Conversation with U.S. House of Representatives: Discussing Crypto Policy, CBDC, and Modern Monetary Theory

Time:2022-01-14 Source: 617 views Trending Copy share

The U.S. House of Representatives has successively launched a number of cryptocurrency-related bills. Recently, CoinMetrics co-founder Nic Carter took this topic to talk to Rep. Tom Emmer from Minnesota.

He is the co-chair of the Blockchain Caucus and one of the most active advocates of cryptocurrencies. The two sides discussed topics such as crypto policy, CBDC and Modern Monetary Theory (MMT) in 2022, trying to clarify the impact of cryptocurrencies on the existing world.

Tom Emmer: A few years ago, I learned about a theory called Capitalist Information Theory, which involves a wealth of knowledge. Economic growth is actually the result of knowledge growth. As an entrepreneur like you, take risks and learn from the risks you take. Assuming you work in a truly free market, this knowledge advances. Not only are you doing better as entrepreneurs, but our quality of life as a society has improved dramatically. The result is that the real economy grows amid an expansion of wealth. And politicians like to call it prosperity in general terms.

Nicolas Carter: It's very important to stay in sync with cryptocurrencies and blockchain, I feel like I'm always inundated with information, but how do you stay in sync with that?

Tom Emmer: Frankly, the financial system has been mismanaged for decades. The Fed has been manipulating the market and controlling interest rates. Near-zero interest rates are actually fraudulent because you are not pricing capital. At its real price, you are actually borrowing money from tomorrow. The White House is full of new MMT theorists who believe that as long as governments control their own fiat currencies, they can print money recklessly. Isn't cryptocurrencies a direct result of this behavior?

That's what we're ultimately going to focus on, because the Fed is manipulating the cost of capital, driving down the cost of capital, and I use the word fraud because it's very strong. But it's a tool they use to manipulate the cost of capital, so it's not really the cost of capital. So capital doesn't go where it would normally go. In fact, it's kind of like Medicare. If you reimburse people more for coronavirus-related deaths in the U.S., there are more coronavirus-related deaths, and I'm not saying that's happening. This is an analogy. When you incentivize the market, the market can be very selfish. They will use this incentive to their advantage, rather than letting the market do it on their own initiative.

In my opinion, these MMT believers are legacy institutions who are now in conflict with people in crypto like you and the crypto community. Because of the mismanagement of monetary policy, the crypto community has taken its place. When you do this with interest rates, when the next crisis comes, you guess the cost of capital will price itself properly and the assets will return to their real value. But debt will remain high. What does this mean for those in the crypto community who have discovered an alternative store of value? People like to compare cryptocurrencies to gold. But I think, whether people know it or not, what they're doing is protecting themselves from intermediaries that actually distort the market.

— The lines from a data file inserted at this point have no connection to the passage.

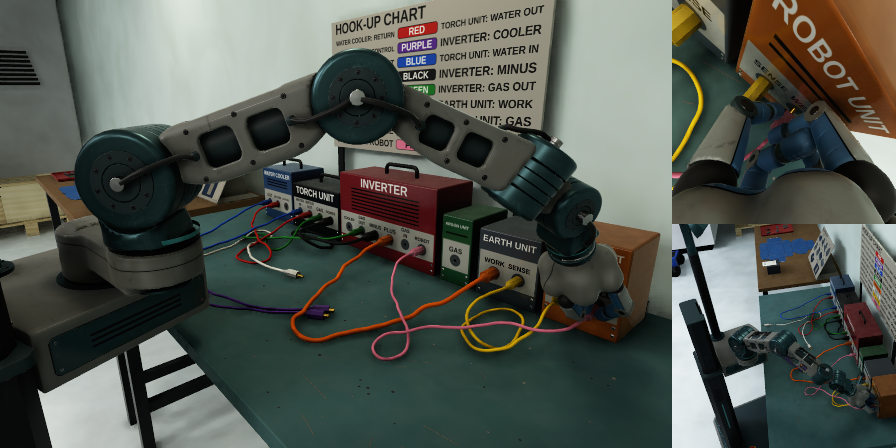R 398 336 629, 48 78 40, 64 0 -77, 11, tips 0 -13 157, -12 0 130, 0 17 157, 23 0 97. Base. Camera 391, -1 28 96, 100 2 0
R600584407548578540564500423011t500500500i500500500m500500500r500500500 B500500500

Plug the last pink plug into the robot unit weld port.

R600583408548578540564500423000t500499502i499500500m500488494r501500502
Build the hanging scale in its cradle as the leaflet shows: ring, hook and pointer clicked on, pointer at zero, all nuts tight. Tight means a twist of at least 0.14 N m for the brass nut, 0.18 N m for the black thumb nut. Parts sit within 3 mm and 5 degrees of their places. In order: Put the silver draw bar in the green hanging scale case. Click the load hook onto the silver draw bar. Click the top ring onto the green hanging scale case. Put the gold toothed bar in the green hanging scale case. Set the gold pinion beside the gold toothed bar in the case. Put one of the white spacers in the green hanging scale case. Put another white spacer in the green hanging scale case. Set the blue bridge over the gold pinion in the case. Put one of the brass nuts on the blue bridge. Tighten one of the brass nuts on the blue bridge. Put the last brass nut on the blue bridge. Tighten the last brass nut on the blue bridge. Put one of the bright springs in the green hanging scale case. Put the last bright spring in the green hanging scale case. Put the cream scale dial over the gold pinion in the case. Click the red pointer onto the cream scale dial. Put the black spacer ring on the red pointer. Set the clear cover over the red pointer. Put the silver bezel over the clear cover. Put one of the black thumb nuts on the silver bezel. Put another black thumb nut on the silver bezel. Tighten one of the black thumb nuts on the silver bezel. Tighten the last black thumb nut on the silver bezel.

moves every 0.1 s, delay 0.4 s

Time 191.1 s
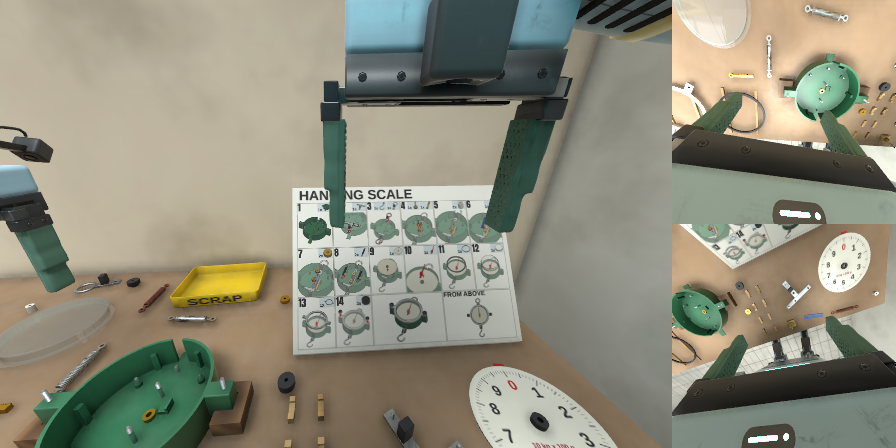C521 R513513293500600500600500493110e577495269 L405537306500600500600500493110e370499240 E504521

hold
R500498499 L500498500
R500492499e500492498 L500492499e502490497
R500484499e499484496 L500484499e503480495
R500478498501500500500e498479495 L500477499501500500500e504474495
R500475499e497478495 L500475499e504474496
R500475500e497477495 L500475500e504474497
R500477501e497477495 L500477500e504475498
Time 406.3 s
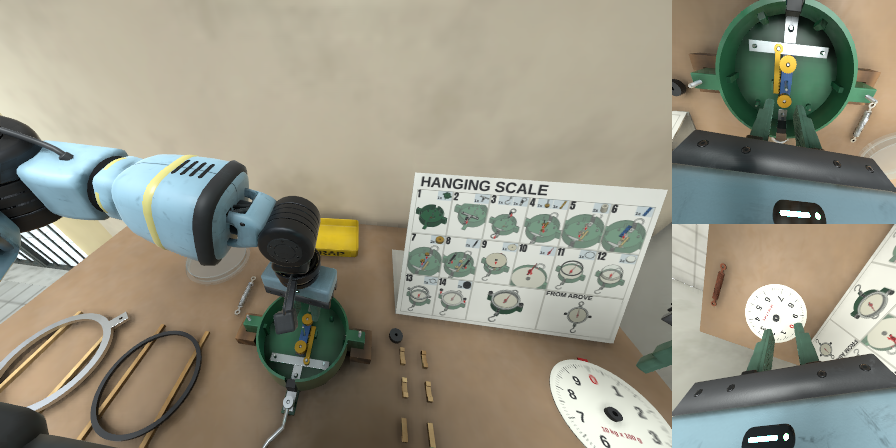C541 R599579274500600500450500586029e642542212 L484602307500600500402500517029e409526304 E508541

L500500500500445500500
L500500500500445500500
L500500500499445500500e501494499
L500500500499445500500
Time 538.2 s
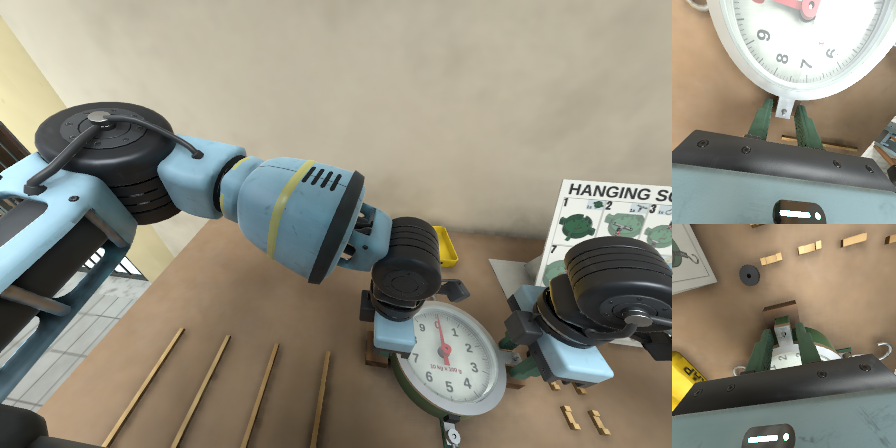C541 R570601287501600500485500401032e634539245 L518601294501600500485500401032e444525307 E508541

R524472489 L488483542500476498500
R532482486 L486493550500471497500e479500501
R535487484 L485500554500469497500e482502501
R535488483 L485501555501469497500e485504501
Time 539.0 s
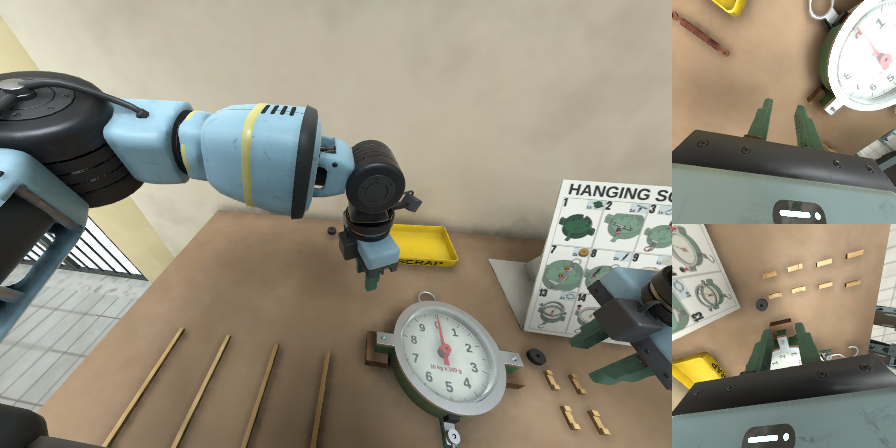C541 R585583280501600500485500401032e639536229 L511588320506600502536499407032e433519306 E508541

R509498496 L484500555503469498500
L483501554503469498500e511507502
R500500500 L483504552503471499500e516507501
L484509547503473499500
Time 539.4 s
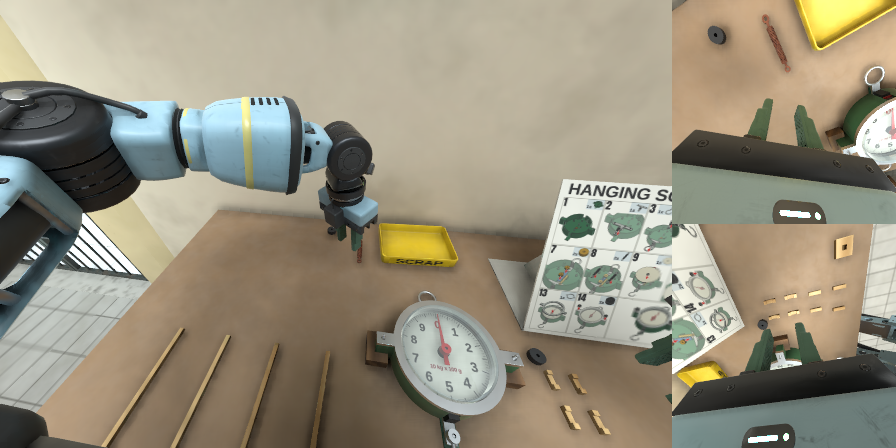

Nicolas Carter: I think your analysis is very sharp. If you know Balaji Srinivasan, he also stated that the most influential battle of the next 10 years is the battle for effective sound money between cryptocurrencies and modern monetary theorists. MMT thinks they are not the establishment, but a group of outsiders. In the second quarter of 2020, government spending exceeded 50% of GDP. It seems to me like a normalization of MMT, like a secret implementation of MMT in Washington.

Tom Emmer: I don't think it's a secret. I think it's pretty obvious, overt. MMT people don't want to be seen as the establishment. If they abandon their ideology and allow their greed, desire, and interests to flourish, they will have to admit that doing so will never work out. Looking at the evolution of the crypto community, before 2008, you really didn't have much experience until the mysterious Satoshi Nakamoto came along. At first, the traditional financial industry and institutions did not pay much attention to this because they thought it was just a flash in the bubble.

in the US and around the world. The U.S. dollar remains the reserve currency, while cryptocurrencies have begun to flourish. Over the next 10 years, see if the disruptive force of cryptocurrencies will ultimately prevail. One is about personal liberty, the other is more about you handing over your identity to a central authority.

Nicolas Carter: Moving on to the topic of stablecoin CBDC, which is the most attractive topic for me. Just on the topic of the level of spending we've seen in the last two years, I'm disappointed by Republicans in Congress who, in my opinion, have not resisted the massive fiscal shock we've seen since 2020.